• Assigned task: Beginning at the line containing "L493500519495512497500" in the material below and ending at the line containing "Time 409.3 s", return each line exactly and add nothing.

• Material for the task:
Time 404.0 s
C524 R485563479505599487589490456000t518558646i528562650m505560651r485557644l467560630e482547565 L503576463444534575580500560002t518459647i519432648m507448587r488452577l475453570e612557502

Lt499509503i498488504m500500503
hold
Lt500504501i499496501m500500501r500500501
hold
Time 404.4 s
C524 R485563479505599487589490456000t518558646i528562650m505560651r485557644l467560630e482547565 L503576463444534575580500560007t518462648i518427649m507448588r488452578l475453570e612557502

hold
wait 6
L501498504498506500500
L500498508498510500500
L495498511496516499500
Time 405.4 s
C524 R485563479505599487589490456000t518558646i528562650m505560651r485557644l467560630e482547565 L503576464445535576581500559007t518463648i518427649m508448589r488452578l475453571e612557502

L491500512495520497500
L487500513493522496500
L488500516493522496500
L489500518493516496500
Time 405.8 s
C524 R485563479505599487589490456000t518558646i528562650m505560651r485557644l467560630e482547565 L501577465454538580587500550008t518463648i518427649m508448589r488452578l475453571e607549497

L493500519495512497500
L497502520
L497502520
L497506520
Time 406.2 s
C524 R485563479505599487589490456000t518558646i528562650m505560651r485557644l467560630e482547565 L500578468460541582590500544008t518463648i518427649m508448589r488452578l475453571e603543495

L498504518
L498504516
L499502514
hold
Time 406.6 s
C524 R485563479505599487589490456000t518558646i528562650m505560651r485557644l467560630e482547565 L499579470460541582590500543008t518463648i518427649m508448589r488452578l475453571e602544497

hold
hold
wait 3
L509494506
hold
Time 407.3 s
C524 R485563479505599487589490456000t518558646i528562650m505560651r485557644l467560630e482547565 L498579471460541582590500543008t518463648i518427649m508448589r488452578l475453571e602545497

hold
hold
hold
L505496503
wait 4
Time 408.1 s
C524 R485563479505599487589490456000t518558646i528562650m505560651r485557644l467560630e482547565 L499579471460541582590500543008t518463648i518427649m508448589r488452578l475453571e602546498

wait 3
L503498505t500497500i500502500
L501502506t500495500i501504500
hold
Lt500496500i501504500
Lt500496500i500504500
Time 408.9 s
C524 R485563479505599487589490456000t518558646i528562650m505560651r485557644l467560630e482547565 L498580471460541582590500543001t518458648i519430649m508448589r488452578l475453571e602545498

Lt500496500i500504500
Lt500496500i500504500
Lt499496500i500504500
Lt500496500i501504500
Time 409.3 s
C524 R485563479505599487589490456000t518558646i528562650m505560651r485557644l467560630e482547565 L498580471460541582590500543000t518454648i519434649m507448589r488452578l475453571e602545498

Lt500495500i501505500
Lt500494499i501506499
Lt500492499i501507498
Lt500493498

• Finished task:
L493500519495512497500
L497502520
L497502520
L497506520
Time 406.2 s
C524 R485563479505599487589490456000t518558646i528562650m505560651r485557644l467560630e482547565 L500578468460541582590500544008t518463648i518427649m508448589r488452578l475453571e603543495

L498504518
L498504516
L499502514
hold
Time 406.6 s
C524 R485563479505599487589490456000t518558646i528562650m505560651r485557644l467560630e482547565 L499579470460541582590500543008t518463648i518427649m508448589r488452578l475453571e602544497

hold
hold
wait 3
L509494506
hold
Time 407.3 s
C524 R485563479505599487589490456000t518558646i528562650m505560651r485557644l467560630e482547565 L498579471460541582590500543008t518463648i518427649m508448589r488452578l475453571e602545497

hold
hold
hold
L505496503
wait 4
Time 408.1 s
C524 R485563479505599487589490456000t518558646i528562650m505560651r485557644l467560630e482547565 L499579471460541582590500543008t518463648i518427649m508448589r488452578l475453571e602546498

wait 3
L503498505t500497500i500502500
L501502506t500495500i501504500
hold
Lt500496500i501504500
Lt500496500i500504500
Time 408.9 s
C524 R485563479505599487589490456000t518558646i528562650m505560651r485557644l467560630e482547565 L498580471460541582590500543001t518458648i519430649m508448589r488452578l475453571e602545498

Lt500496500i500504500
Lt500496500i500504500
Lt499496500i500504500
Lt500496500i501504500
Time 409.3 s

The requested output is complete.